Heya guys .. i’m curious how people manage the ordering dependencies when using mount. For example, if I want to setup a websocket connection on mount/start, but other people need access to that connection when it becomes established, what’s a good way to handle this?

lwhorton16:05:07

I cannot simply do defstate conn :start do-connection and expect something in another namespace to be able to conn (:register #(… )) for example.
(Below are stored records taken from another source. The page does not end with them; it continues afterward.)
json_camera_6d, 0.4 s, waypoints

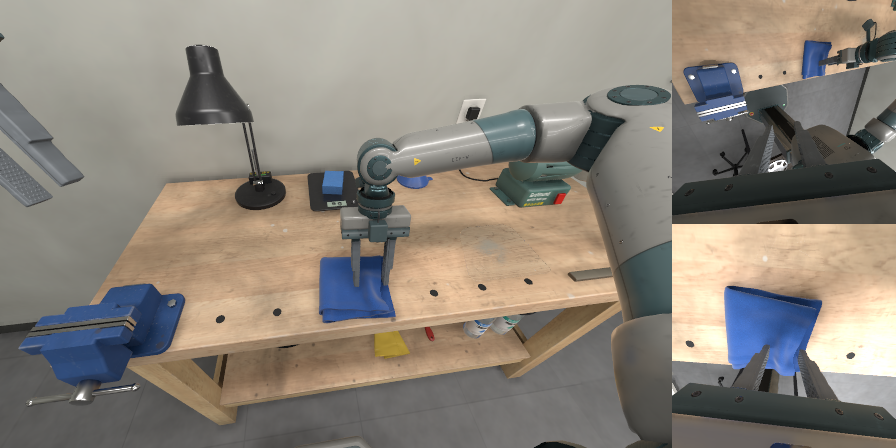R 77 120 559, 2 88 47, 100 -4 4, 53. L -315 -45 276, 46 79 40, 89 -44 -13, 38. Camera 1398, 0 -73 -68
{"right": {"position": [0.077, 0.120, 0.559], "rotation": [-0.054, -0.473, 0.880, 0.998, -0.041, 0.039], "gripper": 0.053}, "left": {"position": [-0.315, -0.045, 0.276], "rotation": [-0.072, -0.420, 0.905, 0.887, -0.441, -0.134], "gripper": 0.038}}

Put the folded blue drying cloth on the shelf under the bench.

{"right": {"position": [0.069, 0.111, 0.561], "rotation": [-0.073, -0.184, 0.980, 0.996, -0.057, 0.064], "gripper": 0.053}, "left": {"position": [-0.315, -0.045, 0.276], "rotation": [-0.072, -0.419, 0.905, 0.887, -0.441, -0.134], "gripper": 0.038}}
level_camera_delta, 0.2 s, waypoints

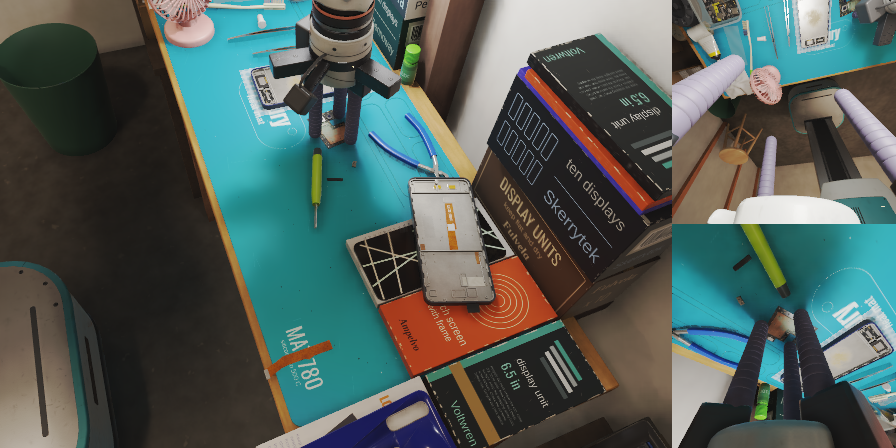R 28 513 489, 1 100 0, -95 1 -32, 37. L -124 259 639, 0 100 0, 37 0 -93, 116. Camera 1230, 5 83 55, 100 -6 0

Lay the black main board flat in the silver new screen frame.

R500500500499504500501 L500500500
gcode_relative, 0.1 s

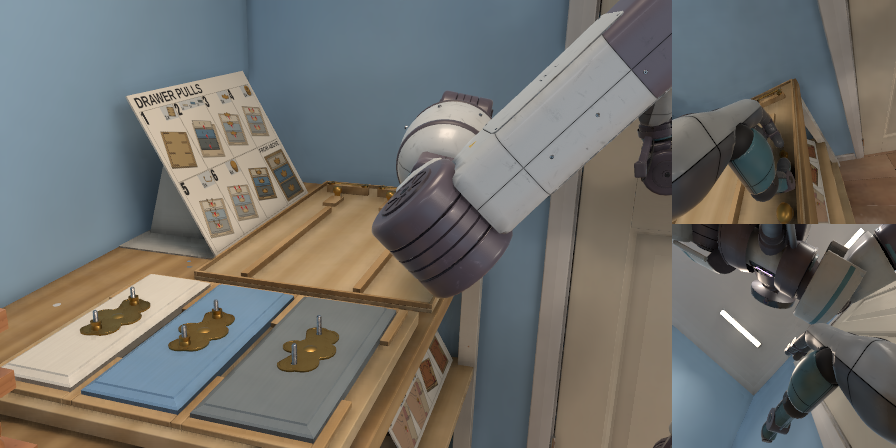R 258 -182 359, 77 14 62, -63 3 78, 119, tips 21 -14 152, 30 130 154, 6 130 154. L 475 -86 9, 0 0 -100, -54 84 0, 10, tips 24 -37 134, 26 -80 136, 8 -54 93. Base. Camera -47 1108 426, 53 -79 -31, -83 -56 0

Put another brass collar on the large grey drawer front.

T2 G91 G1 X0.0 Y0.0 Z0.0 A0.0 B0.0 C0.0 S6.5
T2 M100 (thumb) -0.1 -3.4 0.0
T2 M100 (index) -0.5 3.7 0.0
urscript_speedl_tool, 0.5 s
Given the way namespaces are loaded, I cannot have a ‘top level’ / ‘raw’ function that’s invoked immediately and expect conn to be available.

lwhorton16:05:38

Is there a way to hook into a “the :start of this state is complete” -> now do something with state?

zane16:05:35

Not without defining another defstate.

zane16:05:48

My impression is that you're basically just not supposed to do that.

lwhorton16:05:08

I figured that might be the case.. i will have to come up with some other mechanism I suppose

zane16:05:21

I guess my question would be: Why are you trying to do that?

zane16:05:46

Having things other than definitions at the "top level" is generally discouraged.

lwhorton16:05:47

Imagine I only want one ws connection from my client -> server.. but many features might have to subscribe to various channels on that connection’s session. I don’t want a giant list of “when the connection is made hook up all these features”, but instead want the features to somehow be notified of the connection.

lwhorton16:05:05

The more I type the more I realize this has nothing to do with mount, and I was just hoping mount might make the solution easier than it really is.

zane16:05:09

I'm not understanding why the features that use the connection wouldn't either be functions or other defstates.

lwhorton16:05:07

They would, but figuring out a decoupled way to “hand the session over" to them and guarantee bootstrapping order, etc. is the real problem.

lwhorton16:05:19

But that’s not anything to do with mount, as I mentioned

zane16:05:31

It kind of does.

zane16:05:12

If it were me I would have those features take the connection as an argument, and have some defstate call them with it as necessary.

zane16:05:18

Hope that's helpful.

lwhorton16:05:37

Ill think on it, thanks

lwhorton16:05:34

@zane: I think I understand now. I can still guarantee ordering by making sure the feature that wants to use the connection also registers with mount.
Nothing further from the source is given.